The European Commission has recently announced its intention to create a new specialised cybersecurity unit. The Commission wants to combat the growing number of serious cyber security incidents that can affect public services and the lives of businesses and citizens in the European Union. The joint unit will act as a platform to ensure a coordinated EU response and to provide assistance to countries affected by such attacks.
The state of play on cyber security in Europe
As the number, scale and impact of cyber attacks increase, while also placing a heavy burden on security, the need for advanced and coordinated cyber security responses is growing, according to the European Commission. The aim is to ensure that all relevant actors in the EU can be prepared to react collectively and exchange useful information on a “need to share” rather than on a “need to know” basis.
The European Commission says that cyber security is a top priority and a cornerstone of a digital and connected Europe. It points to the increase, but also the virulence of these attacks during the COVID-19 pandemic, which showed the importance of protecting intelligent health and care systems, but also research centres and other critical infrastructures.
Margrethe Vestager, Executive Vice-President of the European Commission for a digitally prepared Europe, states:
“Cybersecurity is a cornerstone of a digital and connected Europe. In today’s society, it is crucial to respond to threats in a coordinated way. The Joint Cybersecurity Unit will contribute to this goal. Together we can make a real difference.”
Currently, the cybersecurity communities, which include the civilian, law enforcement, diplomatic and military cybersecurity communities, as well as private sector partners, too often act separately. The creation of this cybersecurity unit in Europe should bring these communities together.
New joint cybersecurity unit to combat rising cyber attacks in Europe
First announced by European Commission President Ursula von der Leyen, the joint cybersecurity unit aims to bring together the resources and expertise available to the EU and its member states. Its aim will be to prevent, deter and respond to cyber security incidents and crises in an effective manner.
The Joint Cybersecurity Unit will serve as a platform to ensure a coordinated EU response to cybersecurity incidents and crises and to provide assistance to affected countries.
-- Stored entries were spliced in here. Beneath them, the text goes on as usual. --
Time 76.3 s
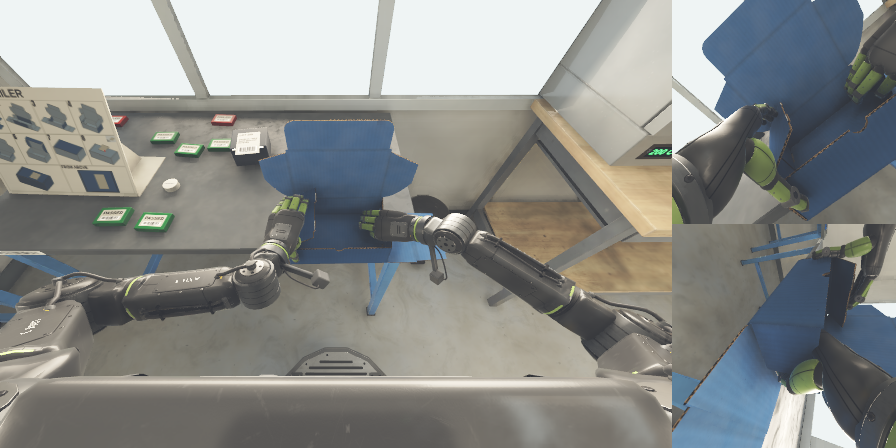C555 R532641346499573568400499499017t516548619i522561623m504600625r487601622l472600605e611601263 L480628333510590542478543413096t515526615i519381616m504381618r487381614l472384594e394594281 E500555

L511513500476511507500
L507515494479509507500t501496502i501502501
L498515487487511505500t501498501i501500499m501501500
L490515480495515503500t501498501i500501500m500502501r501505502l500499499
The EU and its Member States currently have many entities operating in different areas and sectors.
All participants will have to provide operational resources for mutual assistance in the Joint Cybersecurity Unit. This unit will allow them to share best practices, as well as real-time information on threats that may emerge in their respective areas.
Among the tasks also allocated to this initiative, the European Commission highlighted:
- The development of an EU cybersecurity incident and crisis response plan building on the relevant national plans;
- The establishment and mobilisation of EU cybersecurity rapid response teams;
- Facilitating the adoption of protocols on mutual assistance among the participants;
- Establishing national and cross-border surveillance and detection capabilities, including Security Operations Centres (SOCs).
The joint cybersecurity unit will be introduced in four stages to ensure that it can enter its operational phase by June 30, 2022, and be fully implemented by June 30, 2023.